Mitch Moran said jurors should assume Edgar Ray Killen, 80, who had denied belonging to the white supremacist group, was a member at the time.
Mr Killen, who has pleaded not guilty, is the first person to face murder charges over the killings.
The trial opened on Wednesday in the Mississippi town of Philadelphia.
It is expected to last several weeks.
'God's will'
In his opening statement, defence lawyer Mr Moran told the court that Mr Killen's membership of the Ku Klux Klan did not make his client guilty of murder.
"The Klan's not on trial here. Being a member of the Klan is not on trial here," Mr Moran said.
Mr Moran denied that Mr Killen was a leader in planning the attack on Michael Schwerner, 24, Andy Goodman, 20, and James Chaney, 21.
The trio were murdered as they campaigned to register black voters.
They were abducted and killed during the night as they drove out of Philadelphia, Mississippi, and their bodies were buried at a dam.
Pulpit recruitment
Prosecutor Jim Hood told the jury that Mr Killen organised car-loads of Klansmen who pursued, killed and then buried them.

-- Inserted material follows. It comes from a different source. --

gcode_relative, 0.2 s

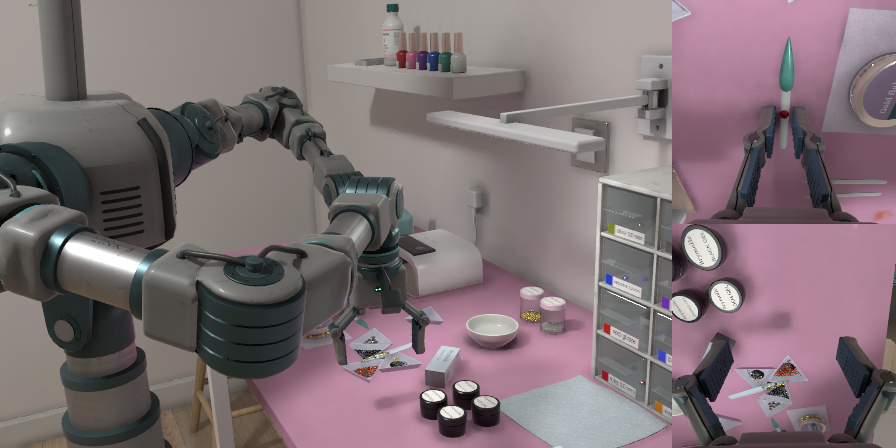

He said the court would hear testimony that Mr Killen, a Baptist minister, and other local preachers used the pulpit to recruit people to the Ku Klux Klan.
"They told them that God sanctions it," he said.
Mr Killen, who was a suspect in the original investigation but never convicted, was re-arrested after new evidence emerged.
The story of the original FBI investigation into the crime was dramatised in the 1988 film Mississippi Burning.